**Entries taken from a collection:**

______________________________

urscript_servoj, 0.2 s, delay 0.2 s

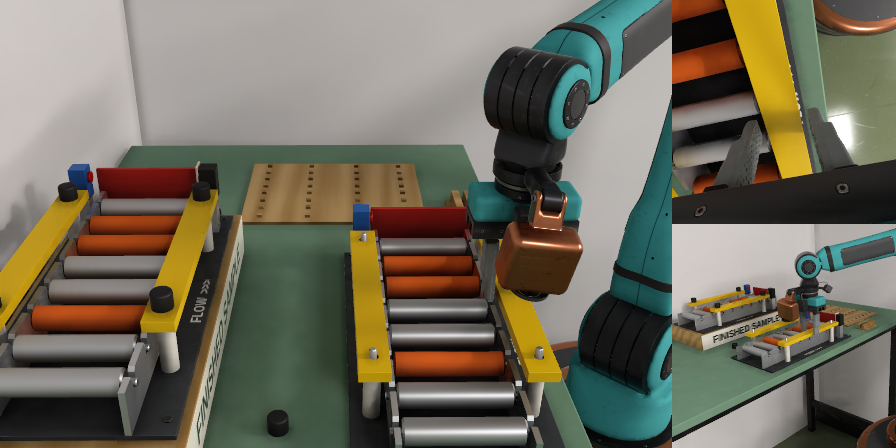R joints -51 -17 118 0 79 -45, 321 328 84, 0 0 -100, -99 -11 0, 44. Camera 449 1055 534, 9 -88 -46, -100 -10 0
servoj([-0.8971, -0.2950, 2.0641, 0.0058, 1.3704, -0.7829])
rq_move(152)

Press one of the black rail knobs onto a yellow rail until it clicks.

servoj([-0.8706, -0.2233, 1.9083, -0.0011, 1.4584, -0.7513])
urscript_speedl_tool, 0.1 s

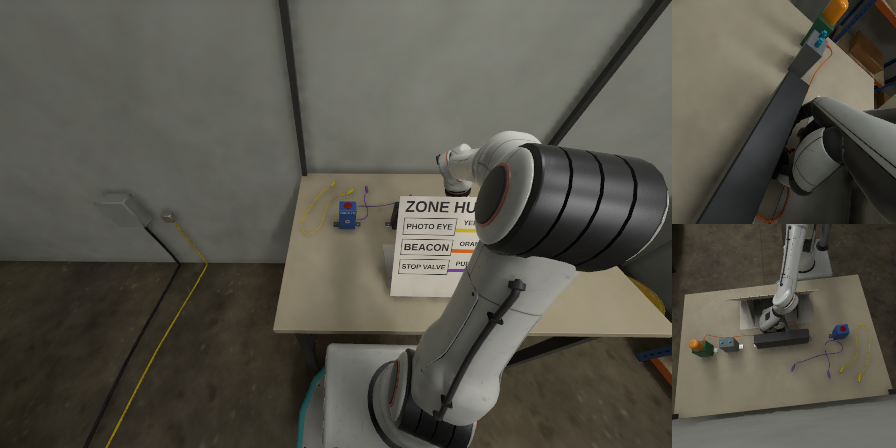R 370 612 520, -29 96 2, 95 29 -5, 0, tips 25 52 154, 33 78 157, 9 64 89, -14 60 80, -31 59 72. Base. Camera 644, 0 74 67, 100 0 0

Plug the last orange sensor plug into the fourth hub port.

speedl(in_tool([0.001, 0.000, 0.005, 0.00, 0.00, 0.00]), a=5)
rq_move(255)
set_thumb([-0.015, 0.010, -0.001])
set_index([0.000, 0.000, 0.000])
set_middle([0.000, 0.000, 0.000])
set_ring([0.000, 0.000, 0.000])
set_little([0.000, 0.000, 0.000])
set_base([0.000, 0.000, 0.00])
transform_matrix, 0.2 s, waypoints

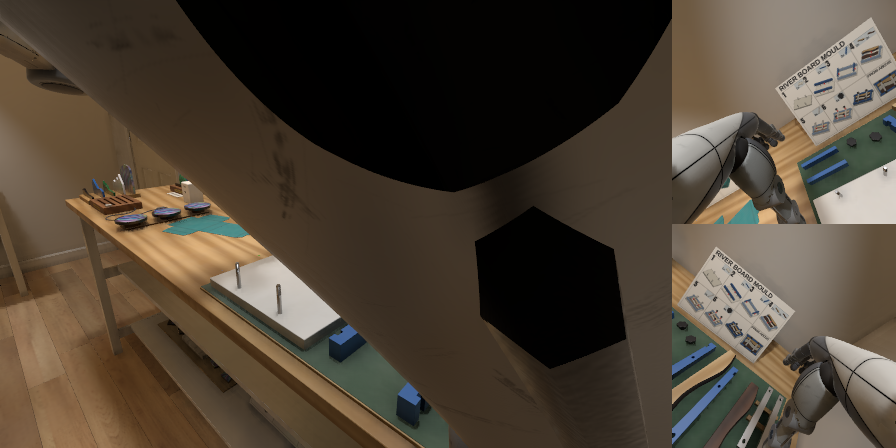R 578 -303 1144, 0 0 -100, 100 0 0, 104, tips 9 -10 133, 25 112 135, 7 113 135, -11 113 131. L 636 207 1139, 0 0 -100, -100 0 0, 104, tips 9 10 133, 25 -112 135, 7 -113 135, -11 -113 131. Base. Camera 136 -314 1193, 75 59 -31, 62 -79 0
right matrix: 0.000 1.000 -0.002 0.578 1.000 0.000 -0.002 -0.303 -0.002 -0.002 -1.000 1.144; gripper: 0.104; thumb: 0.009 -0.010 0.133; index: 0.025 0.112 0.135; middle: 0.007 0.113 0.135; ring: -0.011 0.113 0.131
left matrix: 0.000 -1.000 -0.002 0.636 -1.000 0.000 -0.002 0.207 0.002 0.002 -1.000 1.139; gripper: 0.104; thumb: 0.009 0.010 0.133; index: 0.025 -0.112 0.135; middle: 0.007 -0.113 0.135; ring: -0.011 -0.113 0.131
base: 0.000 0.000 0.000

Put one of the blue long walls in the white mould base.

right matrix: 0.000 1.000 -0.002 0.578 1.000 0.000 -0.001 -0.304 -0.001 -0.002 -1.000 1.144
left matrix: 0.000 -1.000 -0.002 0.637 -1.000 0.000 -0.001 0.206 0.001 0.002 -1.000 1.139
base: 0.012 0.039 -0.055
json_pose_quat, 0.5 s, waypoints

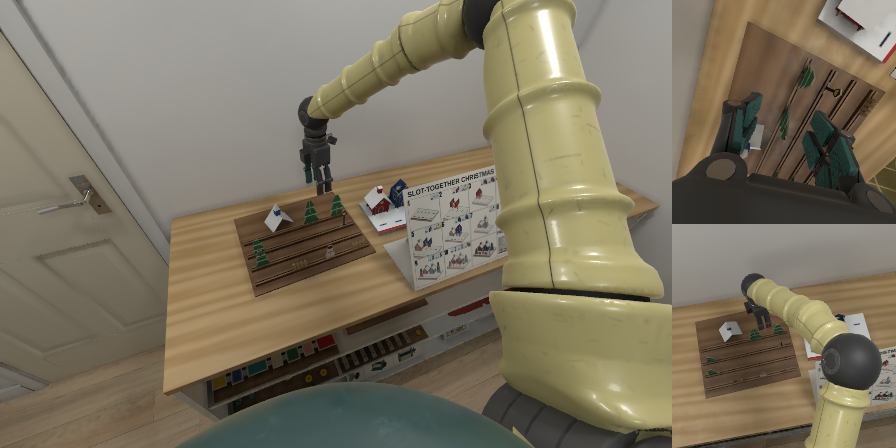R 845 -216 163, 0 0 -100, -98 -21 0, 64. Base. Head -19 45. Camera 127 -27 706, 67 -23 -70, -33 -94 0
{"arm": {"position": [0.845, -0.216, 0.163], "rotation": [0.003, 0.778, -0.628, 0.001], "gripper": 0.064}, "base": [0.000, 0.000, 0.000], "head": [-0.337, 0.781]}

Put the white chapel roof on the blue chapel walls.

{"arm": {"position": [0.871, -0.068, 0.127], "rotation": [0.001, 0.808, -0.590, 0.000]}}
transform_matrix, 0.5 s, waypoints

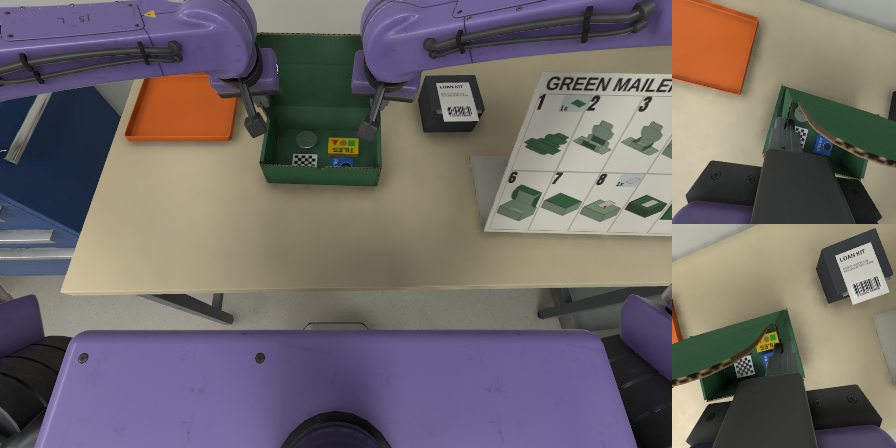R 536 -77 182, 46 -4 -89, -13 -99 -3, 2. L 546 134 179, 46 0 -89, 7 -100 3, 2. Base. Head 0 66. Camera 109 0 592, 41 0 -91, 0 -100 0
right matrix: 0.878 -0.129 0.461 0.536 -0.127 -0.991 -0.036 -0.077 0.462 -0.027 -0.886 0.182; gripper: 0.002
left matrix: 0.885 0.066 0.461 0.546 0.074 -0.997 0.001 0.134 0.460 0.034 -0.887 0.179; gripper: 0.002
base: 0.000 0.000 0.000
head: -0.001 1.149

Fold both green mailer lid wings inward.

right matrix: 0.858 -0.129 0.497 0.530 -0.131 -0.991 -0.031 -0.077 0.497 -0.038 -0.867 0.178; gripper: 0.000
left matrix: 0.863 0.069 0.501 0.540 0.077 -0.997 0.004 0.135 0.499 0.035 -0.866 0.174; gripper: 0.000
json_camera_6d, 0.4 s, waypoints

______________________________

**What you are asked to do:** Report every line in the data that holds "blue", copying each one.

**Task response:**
Put one of the blue long walls in the white mould base.
Put the white chapel roof on the blue chapel walls.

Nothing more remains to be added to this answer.